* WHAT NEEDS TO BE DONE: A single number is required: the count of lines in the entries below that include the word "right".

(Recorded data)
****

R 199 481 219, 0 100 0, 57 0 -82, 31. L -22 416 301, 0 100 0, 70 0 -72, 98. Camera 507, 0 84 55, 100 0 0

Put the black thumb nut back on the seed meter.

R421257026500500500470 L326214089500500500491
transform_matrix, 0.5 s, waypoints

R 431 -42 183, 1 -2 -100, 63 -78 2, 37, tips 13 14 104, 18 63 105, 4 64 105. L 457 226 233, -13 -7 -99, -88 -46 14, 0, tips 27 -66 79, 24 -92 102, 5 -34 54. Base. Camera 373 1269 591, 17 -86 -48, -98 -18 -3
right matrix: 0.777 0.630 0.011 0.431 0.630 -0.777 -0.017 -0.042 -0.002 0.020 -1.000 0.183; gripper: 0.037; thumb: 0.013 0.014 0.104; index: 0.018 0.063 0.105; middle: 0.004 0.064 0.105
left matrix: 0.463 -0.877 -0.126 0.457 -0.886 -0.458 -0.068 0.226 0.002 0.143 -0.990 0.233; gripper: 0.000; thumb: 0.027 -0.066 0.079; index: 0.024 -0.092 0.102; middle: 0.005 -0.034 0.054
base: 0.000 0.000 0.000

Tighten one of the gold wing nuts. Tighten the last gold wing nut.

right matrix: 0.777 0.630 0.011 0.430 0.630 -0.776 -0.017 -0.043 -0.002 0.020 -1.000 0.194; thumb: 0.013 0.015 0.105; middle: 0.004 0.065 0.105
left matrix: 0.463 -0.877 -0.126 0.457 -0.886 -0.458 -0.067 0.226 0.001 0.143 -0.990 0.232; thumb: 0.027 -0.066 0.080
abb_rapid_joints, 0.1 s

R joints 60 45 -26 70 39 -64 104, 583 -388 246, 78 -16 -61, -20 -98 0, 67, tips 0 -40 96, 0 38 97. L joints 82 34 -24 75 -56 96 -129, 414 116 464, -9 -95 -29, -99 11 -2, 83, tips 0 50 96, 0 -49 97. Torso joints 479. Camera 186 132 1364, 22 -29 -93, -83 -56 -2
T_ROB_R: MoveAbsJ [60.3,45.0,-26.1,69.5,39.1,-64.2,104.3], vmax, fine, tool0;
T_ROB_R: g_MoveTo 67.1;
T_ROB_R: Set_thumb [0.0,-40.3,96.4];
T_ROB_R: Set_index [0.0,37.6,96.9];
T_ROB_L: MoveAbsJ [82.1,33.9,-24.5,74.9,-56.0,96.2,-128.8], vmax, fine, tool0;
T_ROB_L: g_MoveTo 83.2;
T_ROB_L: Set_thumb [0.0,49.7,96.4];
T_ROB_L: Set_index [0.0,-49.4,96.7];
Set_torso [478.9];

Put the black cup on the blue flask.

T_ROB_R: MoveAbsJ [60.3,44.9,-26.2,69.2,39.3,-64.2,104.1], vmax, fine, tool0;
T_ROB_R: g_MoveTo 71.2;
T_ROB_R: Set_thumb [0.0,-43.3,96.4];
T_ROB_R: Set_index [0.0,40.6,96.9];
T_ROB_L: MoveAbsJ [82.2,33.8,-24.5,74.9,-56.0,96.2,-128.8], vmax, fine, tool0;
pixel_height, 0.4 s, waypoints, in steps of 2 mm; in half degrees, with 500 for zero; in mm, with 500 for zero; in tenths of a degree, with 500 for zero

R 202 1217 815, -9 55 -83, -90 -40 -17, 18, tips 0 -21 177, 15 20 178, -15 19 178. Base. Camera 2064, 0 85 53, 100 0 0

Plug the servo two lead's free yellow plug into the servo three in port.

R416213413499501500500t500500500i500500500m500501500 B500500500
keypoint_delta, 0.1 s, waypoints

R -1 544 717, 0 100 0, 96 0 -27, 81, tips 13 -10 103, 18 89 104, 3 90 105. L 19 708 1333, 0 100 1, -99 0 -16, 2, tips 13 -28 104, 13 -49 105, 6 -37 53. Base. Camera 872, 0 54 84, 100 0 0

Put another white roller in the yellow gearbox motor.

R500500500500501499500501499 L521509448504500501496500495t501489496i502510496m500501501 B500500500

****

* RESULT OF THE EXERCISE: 2